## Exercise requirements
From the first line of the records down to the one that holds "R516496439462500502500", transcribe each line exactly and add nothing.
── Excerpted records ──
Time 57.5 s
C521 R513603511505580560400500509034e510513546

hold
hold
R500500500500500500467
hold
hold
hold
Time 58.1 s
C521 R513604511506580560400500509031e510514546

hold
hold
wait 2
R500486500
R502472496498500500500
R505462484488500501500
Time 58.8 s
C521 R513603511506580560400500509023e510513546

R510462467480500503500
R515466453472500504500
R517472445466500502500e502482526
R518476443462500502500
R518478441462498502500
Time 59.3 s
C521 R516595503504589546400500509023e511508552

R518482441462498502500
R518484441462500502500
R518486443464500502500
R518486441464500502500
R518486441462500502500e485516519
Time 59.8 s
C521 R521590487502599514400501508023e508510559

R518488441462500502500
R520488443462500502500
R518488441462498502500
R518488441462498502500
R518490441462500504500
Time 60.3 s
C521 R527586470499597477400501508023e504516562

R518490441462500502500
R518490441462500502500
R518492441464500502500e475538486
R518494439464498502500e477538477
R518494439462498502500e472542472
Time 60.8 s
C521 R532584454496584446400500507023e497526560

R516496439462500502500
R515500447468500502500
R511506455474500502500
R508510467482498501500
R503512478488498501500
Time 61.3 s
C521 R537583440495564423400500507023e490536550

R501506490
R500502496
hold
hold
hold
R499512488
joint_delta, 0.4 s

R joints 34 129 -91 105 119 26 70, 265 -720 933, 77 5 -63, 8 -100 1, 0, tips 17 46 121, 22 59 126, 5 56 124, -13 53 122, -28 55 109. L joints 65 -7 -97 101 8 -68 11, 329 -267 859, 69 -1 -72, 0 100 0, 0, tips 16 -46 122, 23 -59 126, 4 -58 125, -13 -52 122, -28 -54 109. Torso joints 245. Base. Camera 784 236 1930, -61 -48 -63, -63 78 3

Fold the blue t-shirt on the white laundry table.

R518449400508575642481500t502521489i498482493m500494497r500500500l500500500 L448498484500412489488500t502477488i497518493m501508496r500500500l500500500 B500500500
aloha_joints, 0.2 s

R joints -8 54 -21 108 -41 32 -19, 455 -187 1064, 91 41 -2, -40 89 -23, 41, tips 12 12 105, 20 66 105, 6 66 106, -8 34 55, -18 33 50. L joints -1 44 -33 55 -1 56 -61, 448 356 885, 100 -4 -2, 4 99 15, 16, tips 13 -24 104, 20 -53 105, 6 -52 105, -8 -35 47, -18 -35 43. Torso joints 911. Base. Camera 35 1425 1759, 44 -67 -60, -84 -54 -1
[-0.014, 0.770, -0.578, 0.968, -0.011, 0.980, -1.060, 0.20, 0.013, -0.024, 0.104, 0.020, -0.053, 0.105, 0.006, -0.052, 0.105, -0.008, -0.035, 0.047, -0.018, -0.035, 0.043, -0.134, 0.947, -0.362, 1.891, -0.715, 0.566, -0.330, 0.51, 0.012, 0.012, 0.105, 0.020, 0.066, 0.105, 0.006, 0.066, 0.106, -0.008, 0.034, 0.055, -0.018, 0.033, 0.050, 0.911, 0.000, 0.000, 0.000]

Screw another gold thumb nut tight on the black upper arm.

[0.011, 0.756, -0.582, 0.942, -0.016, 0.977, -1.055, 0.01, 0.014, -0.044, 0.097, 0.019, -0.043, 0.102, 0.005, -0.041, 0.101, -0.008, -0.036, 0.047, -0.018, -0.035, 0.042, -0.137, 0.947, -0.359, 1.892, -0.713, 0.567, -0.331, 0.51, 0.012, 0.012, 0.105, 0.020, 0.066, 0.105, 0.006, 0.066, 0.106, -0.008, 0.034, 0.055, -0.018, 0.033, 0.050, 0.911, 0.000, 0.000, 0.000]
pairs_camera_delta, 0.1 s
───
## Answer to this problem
Time 57.5 s
C521 R513603511505580560400500509034e510513546

hold
hold
R500500500500500500467
hold
hold
hold
Time 58.1 s
C521 R513604511506580560400500509031e510514546

hold
hold
wait 2
R500486500
R502472496498500500500
R505462484488500501500
Time 58.8 s
C521 R513603511506580560400500509023e510513546

R510462467480500503500
R515466453472500504500
R517472445466500502500e502482526
R518476443462500502500
R518478441462498502500
Time 59.3 s
C521 R516595503504589546400500509023e511508552

R518482441462498502500
R518484441462500502500
R518486443464500502500
R518486441464500502500
R518486441462500502500e485516519
Time 59.8 s
C521 R521590487502599514400501508023e508510559

R518488441462500502500
R520488443462500502500
R518488441462498502500
R518488441462498502500
R518490441462500504500
Time 60.3 s
C521 R527586470499597477400501508023e504516562

R518490441462500502500
R518490441462500502500
R518492441464500502500e475538486
R518494439464498502500e477538477
R518494439462498502500e472542472
Time 60.8 s
C521 R532584454496584446400500507023e497526560

R516496439462500502500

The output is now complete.